Hotdogs and beer give the event add to the American atmosphere. The IFL plays on a 60-yard field instead of the standard 100-yard ones in the states. The Kraft stadium and its Astroturf in Jerusalem were sponsored by Robert Kraft, the owner of the New England Patriots.

“[Football] isn’t a Jewish sport, although there have been great Jewish players.  Bob Kraft once said to me that when you reach your bar mitzvah age, that is when you realize you have more of a chance of owning a football team than playing on one in the NFL,” Leibowitz told The Media Line. 

The sport is growing in popularity in Israel and is soon to expand to high schools.

“We have five high schools who will be taking part in our first-ever season in our Kraft IFL high school league, which will be kicking off in January,” says Uriel Sturm, IFL commissioner. “This is the future of the sport. It’s not about bringing professional football here. It’s about bringing football to Israeli youth and Israeli players.”

Sturm adds that he believes American-style football would be great preparation for high schoolers for their military service.

The IFL teams come from as far north as Haifa and south as Beersheba. It draws natives of Russia and Ukraine as much as from the U.S. and Canada. One of the quarterbacks is the son of the current chief of the Israel Defense Forces.
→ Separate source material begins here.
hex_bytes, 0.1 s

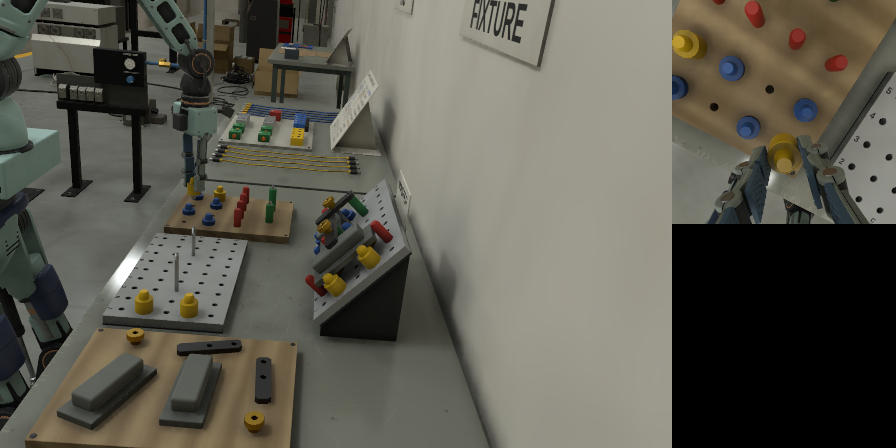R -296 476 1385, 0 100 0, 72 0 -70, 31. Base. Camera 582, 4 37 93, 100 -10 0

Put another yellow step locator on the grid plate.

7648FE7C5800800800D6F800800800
The average age is about mid 20s, but some are older.

“I never even saw this game on TV before, but it seemed to me to be a lot of fun and it’s a blast,” says Guy of the Haifa Underdogs. “I’m the oldest. I’m 43, and I’m the rookie. I’m the water boy.”

“Big Mike” Gondelman is a drug addiction counselor in his day job, and veteran college player and now plays for the Jerusalem’s Kings.
 
“I’m the biggest guy in the league, 6’ 9” 400 plus,” says the large ultra-Orthodox man.
We have guys who are yeshiva students. We have guys who are in college. All sorts. 
We range all over you know. It’s really beautiful. Everyone sort of just blends together and we make a great team,” Gondelman says before rushing off to change into his football gear.

As time ran out, the Judean Rebels shut out the Hammers 44 to zero.

“I think people love us because we are a beacon of light in dark times. When people look at the news they aren’t used to seeing Palestinians and Israelis are getting along, having fun together. You know, the last thing you expect to see when you turn on the news is the two of us, you know, sitting down for Thanksgiving dinner together. And that’s exactly what is happening tonight,” he says.

Lebowitz says he hopes to see competition with regional football leagues from as near as Turkey. But for the time being, just getting Israelis hooked on the sport is something to cheer about.

“I think there’s a great potential, not only for people to play the game, but also for spectators to come out and watch,” he says.

And in Hebrew, the word for ‘hut’ which snaps the ball into play is ‘Achad.’